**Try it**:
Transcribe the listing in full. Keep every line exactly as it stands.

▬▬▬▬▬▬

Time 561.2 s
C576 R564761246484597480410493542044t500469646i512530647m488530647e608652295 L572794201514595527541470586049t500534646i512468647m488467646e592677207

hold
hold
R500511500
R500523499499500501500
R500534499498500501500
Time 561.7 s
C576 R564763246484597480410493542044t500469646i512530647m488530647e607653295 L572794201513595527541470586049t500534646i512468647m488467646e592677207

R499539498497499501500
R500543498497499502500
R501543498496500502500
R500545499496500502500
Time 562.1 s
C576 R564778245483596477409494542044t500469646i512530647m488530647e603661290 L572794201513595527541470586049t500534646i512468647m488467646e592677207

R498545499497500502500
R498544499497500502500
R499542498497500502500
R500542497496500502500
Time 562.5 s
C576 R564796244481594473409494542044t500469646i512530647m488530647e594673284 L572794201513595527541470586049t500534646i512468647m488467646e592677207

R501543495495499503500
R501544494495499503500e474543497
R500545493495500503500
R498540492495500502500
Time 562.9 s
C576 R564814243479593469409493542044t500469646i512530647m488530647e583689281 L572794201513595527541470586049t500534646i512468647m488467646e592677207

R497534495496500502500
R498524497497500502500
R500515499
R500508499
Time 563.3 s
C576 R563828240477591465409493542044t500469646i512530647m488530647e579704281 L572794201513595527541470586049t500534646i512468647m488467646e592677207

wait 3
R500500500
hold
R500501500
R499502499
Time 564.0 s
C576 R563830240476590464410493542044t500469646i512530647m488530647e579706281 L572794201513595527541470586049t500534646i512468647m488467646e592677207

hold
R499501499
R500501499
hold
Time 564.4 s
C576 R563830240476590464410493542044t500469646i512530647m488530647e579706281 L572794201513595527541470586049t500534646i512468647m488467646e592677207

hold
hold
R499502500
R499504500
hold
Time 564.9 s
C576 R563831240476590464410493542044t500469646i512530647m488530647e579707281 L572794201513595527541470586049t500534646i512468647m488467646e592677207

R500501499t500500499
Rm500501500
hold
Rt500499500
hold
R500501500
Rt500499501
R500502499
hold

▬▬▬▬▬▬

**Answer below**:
Time 561.2 s
C576 R564761246484597480410493542044t500469646i512530647m488530647e608652295 L572794201514595527541470586049t500534646i512468647m488467646e592677207

hold
hold
R500511500
R500523499499500501500
R500534499498500501500
Time 561.7 s
C576 R564763246484597480410493542044t500469646i512530647m488530647e607653295 L572794201513595527541470586049t500534646i512468647m488467646e592677207

R499539498497499501500
R500543498497499502500
R501543498496500502500
R500545499496500502500
Time 562.1 s
C576 R564778245483596477409494542044t500469646i512530647m488530647e603661290 L572794201513595527541470586049t500534646i512468647m488467646e592677207

R498545499497500502500
R498544499497500502500
R499542498497500502500
R500542497496500502500
Time 562.5 s
C576 R564796244481594473409494542044t500469646i512530647m488530647e594673284 L572794201513595527541470586049t500534646i512468647m488467646e592677207

R501543495495499503500
R501544494495499503500e474543497
R500545493495500503500
R498540492495500502500
Time 562.9 s
C576 R564814243479593469409493542044t500469646i512530647m488530647e583689281 L572794201513595527541470586049t500534646i512468647m488467646e592677207

R497534495496500502500
R498524497497500502500
R500515499
R500508499
Time 563.3 s
C576 R563828240477591465409493542044t500469646i512530647m488530647e579704281 L572794201513595527541470586049t500534646i512468647m488467646e592677207

wait 3
R500500500
hold
R500501500
R499502499
Time 564.0 s
C576 R563830240476590464410493542044t500469646i512530647m488530647e579706281 L572794201513595527541470586049t500534646i512468647m488467646e592677207

hold
R499501499
R500501499
hold
Time 564.4 s
C576 R563830240476590464410493542044t500469646i512530647m488530647e579706281 L572794201513595527541470586049t500534646i512468647m488467646e592677207

hold
hold
R499502500
R499504500
hold
Time 564.9 s
C576 R563831240476590464410493542044t500469646i512530647m488530647e579707281 L572794201513595527541470586049t500534646i512468647m488467646e592677207

R500501499t500500499
Rm500501500
hold
Rt500499500
hold
R500501500
Rt500499501
R500502499
hold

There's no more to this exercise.